Schulbauvorhaben und Vereinbarung zur Lehrerbelastung sollen Kapazitäten und Personalerhalt verbessern
Das Schulbauprogramm hat bis 2025 rund 53.000 zusätzliche Schulplätze geschaffen und strebt bis zum Schuljahr 2026/2027 eine Zahl von 62.000 an. Damit soll der Gesamtfehlbedarf von 26.100 auf 24.100 Plätze gesenkt werden. Eine gesonderte Vereinbarung, die ab dem Schuljahr 2026/2027 gilt, soll die Arbeitsbelastung von Lehrkräften durch kleinere Klassen in schwierigen Schulumfeldern verringern. Hinzu kommen ein unterrichtsfreier Tag pro Woche für Konferenzen an Grundschulen sowie reduzierte Stundenpläne für Lehrkräfte über 63 Jahre, zu einem Gesamtaufwand von 32 Millionen Euro. Diese Maßnahmen sollen dem anhaltenden Personalmangel begegnen, indem sie die Bedingungen verbessern, die darüber entscheiden, ob Lehrkräfte in Berliner Schulen bleiben.

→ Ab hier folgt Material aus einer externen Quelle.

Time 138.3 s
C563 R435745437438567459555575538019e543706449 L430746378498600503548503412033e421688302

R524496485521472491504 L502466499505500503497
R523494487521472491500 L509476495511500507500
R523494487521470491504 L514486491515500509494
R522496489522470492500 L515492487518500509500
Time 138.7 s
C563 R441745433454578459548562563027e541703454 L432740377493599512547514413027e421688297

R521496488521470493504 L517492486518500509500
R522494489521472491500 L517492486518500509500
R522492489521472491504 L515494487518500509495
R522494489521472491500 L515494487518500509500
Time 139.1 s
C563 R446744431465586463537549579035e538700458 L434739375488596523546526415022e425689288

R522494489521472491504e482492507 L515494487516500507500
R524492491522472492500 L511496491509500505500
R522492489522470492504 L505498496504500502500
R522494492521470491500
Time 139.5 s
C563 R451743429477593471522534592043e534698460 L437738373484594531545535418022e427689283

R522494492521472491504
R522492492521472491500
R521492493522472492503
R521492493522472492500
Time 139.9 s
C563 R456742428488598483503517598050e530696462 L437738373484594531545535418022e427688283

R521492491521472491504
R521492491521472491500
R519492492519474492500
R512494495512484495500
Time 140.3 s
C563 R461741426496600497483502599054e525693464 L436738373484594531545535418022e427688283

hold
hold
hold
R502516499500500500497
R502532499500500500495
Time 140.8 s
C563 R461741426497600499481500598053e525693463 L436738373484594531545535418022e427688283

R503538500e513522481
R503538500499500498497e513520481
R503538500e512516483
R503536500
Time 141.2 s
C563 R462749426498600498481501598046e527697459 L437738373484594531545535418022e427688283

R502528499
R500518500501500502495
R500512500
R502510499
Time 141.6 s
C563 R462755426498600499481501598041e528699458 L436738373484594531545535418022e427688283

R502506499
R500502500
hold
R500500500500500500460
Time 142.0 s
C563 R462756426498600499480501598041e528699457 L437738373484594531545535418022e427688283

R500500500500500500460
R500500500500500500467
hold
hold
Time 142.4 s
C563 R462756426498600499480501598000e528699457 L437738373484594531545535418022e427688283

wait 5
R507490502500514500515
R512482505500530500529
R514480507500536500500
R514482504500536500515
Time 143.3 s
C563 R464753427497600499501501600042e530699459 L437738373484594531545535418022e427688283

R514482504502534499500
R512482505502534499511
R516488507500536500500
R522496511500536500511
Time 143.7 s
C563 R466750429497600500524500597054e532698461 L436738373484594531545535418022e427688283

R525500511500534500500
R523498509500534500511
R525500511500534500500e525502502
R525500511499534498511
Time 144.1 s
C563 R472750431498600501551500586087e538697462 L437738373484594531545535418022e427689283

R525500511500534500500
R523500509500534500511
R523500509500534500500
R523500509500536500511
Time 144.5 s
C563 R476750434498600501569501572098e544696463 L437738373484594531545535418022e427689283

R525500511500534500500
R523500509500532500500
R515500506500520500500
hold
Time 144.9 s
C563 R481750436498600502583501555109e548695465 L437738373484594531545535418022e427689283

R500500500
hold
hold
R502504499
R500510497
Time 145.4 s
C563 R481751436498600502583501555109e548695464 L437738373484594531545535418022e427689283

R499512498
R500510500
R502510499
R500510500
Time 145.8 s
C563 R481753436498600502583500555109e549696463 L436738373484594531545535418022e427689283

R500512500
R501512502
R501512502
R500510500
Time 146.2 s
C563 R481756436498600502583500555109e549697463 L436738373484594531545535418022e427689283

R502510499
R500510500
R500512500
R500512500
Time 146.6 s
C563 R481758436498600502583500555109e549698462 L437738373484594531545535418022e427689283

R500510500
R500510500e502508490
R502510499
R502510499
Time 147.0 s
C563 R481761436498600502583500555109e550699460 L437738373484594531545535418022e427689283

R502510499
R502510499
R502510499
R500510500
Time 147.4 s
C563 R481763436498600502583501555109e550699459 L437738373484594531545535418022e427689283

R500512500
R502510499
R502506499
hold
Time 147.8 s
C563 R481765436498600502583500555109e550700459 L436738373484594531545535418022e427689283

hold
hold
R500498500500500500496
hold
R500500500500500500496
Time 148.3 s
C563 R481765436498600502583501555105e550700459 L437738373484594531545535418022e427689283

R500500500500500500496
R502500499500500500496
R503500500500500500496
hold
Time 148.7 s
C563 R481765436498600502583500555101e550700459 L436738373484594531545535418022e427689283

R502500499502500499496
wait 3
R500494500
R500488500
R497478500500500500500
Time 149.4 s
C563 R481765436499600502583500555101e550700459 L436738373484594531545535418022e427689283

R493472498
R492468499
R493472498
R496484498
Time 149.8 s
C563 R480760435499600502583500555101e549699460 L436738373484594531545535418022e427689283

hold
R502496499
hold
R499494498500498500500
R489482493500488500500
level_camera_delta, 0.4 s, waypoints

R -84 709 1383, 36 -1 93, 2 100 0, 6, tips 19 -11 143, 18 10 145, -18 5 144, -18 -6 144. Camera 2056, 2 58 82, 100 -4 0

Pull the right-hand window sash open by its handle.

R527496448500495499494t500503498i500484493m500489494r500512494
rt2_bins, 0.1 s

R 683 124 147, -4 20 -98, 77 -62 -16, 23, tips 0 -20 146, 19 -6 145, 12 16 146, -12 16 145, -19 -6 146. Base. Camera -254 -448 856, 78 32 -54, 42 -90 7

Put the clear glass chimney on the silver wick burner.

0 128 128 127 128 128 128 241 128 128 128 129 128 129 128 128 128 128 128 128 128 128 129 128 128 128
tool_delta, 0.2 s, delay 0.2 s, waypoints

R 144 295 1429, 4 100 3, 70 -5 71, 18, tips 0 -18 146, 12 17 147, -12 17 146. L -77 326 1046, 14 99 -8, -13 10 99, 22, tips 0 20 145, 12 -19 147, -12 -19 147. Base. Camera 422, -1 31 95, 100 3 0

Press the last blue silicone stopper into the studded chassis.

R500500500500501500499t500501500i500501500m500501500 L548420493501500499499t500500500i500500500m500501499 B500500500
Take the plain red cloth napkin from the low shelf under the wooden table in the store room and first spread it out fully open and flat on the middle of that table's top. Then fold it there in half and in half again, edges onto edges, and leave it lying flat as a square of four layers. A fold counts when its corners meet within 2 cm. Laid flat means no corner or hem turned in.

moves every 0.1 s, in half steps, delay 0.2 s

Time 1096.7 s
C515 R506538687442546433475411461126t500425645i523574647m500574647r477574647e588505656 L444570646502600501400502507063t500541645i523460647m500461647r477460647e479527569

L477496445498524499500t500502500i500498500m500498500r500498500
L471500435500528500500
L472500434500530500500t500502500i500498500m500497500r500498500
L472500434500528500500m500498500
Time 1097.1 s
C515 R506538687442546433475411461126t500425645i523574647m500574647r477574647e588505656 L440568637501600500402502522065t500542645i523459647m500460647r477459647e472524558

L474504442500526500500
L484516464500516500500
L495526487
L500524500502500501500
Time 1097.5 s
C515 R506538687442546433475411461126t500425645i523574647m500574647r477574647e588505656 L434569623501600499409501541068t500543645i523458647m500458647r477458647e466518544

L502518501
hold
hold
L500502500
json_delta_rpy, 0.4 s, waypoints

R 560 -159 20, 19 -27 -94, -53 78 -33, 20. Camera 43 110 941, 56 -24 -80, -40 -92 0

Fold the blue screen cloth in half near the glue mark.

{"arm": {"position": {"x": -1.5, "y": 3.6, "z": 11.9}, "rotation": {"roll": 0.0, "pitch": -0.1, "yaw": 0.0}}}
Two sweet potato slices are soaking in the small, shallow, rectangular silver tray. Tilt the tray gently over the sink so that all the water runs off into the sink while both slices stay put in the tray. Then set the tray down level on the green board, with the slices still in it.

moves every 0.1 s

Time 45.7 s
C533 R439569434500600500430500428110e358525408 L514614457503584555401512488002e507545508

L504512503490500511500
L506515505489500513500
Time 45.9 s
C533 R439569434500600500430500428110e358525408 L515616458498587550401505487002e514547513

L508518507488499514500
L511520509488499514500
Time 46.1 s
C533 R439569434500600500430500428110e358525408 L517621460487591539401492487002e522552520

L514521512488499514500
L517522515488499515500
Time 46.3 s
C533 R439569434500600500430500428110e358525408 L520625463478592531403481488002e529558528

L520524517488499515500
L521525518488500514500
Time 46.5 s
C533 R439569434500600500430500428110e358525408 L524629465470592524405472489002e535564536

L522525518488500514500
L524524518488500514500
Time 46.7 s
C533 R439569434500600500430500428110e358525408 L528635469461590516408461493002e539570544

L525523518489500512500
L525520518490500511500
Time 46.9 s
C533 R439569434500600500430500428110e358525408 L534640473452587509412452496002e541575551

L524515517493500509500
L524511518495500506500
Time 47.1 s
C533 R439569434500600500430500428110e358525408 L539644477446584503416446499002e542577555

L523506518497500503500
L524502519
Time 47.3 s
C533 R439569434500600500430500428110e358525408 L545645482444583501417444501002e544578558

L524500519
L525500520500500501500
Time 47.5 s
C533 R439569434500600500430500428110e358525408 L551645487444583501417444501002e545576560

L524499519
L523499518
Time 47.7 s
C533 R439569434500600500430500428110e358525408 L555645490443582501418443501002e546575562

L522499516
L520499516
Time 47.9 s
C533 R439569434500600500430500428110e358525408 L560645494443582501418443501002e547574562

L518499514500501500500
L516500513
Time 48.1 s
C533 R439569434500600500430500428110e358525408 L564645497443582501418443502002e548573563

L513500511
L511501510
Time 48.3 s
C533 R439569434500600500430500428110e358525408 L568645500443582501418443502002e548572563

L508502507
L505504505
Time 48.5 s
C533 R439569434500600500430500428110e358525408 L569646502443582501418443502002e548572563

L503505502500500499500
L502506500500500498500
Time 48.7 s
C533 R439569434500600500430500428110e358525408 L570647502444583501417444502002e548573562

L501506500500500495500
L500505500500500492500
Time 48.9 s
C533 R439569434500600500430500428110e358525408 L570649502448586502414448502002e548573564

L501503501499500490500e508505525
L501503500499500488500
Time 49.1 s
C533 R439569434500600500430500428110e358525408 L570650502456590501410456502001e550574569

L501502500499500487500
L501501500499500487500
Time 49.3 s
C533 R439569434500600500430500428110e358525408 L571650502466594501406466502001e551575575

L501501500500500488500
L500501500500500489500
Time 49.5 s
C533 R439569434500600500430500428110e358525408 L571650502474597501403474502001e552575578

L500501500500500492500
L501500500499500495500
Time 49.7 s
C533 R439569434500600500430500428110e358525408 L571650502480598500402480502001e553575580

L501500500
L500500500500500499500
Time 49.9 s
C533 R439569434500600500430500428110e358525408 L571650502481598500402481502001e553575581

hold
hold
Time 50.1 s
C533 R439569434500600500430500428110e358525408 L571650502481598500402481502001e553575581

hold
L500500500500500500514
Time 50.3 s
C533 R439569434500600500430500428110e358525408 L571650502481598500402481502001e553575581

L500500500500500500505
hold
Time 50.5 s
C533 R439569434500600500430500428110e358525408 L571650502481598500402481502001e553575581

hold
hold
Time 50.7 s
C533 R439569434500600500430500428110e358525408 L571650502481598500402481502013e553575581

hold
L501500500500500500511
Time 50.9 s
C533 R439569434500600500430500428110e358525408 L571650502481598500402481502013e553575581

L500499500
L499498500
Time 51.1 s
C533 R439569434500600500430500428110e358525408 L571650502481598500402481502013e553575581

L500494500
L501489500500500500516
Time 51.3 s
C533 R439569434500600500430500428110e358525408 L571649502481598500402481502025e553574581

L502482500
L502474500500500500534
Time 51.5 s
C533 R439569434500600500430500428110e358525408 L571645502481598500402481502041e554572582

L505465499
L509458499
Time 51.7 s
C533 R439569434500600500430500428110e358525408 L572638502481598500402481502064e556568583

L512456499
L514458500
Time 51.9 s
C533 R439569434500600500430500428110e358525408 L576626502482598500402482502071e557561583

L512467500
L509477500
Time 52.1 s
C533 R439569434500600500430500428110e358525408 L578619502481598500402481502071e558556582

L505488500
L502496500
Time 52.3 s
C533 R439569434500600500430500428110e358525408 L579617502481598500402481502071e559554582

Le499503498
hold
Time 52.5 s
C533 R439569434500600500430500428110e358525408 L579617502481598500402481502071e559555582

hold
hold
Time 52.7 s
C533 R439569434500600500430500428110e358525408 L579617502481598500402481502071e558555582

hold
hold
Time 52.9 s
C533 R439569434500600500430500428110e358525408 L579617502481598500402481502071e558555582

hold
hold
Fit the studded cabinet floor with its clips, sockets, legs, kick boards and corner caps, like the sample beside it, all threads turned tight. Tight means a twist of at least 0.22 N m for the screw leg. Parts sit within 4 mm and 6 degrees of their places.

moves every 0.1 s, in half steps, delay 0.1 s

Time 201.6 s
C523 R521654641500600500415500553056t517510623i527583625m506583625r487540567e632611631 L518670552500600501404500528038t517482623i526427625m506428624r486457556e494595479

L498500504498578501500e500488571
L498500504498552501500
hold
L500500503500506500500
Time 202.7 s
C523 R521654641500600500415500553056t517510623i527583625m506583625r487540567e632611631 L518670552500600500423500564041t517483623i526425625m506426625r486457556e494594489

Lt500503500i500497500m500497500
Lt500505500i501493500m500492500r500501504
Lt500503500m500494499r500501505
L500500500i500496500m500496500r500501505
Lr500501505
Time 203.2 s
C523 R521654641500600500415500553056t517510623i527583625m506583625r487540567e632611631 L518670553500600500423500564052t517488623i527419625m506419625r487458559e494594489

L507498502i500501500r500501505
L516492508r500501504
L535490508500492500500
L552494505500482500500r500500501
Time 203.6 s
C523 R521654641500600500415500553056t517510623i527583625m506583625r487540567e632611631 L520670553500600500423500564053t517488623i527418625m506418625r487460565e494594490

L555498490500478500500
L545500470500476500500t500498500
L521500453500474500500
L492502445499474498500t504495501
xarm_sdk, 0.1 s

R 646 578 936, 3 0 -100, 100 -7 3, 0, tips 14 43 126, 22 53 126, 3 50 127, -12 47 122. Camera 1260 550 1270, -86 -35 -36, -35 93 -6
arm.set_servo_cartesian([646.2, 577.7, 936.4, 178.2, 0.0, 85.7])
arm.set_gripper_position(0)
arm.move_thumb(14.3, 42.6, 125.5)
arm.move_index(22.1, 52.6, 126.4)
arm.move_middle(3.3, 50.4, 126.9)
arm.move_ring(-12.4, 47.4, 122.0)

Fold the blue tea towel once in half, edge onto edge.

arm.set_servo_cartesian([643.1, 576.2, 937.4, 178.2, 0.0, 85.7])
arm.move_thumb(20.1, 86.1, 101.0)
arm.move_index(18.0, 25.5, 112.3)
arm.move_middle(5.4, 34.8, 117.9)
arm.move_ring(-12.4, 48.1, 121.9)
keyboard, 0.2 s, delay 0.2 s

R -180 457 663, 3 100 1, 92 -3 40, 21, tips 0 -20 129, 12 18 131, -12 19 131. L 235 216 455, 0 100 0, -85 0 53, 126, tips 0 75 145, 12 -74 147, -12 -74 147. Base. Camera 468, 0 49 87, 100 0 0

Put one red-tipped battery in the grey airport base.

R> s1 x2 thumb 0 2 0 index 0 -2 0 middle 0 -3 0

Umverteilung von Förderstunden sorgt für lokale Debatten
Die Bildungsverwaltung plant, die als Profilbedarf II bekannten speziellen Förderstunden abzuschaffen und die betreffenden Lehrkräfte an Brennpunktschulen zu versetzen. Schulleitungen und Elternbeiräte haben sich gegen diese Umverteilung ausgesprochen und argumentieren, sie werde die gezielte Unterstützung an bestehenden Schulen verringern, während der Personalmangel weiterhin anhält. Eltern mit Kindern an Schulen, die bislang auf diese Stunden angewiesen waren, könnten Einschränkungen beim verfügbaren Förderangebot bemerken, während Brennpunktschulen möglicherweise zusätzliche Lehrkräfte gewinnen.
Eltern und Erziehungsberechtigte können Neuigkeiten über die Ressourcen der Senatsverwaltung für Bildung, Jugend und Familie auf berlin.de verfolgen und sich direkt an ihre Schule wenden, um zu erfahren, wie die Vereinbarung zur Arbeitszeitentlastung oder die Änderungen bei den Förderstunden in den kommenden Jahren konkret umgesetzt werden. Die neue Qualitätsstrategie umfasst einheitliche Lernstandsüberprüfungen, mit denen Familien im Rahmen der regulären Berichterstattung in Berührung kommen können.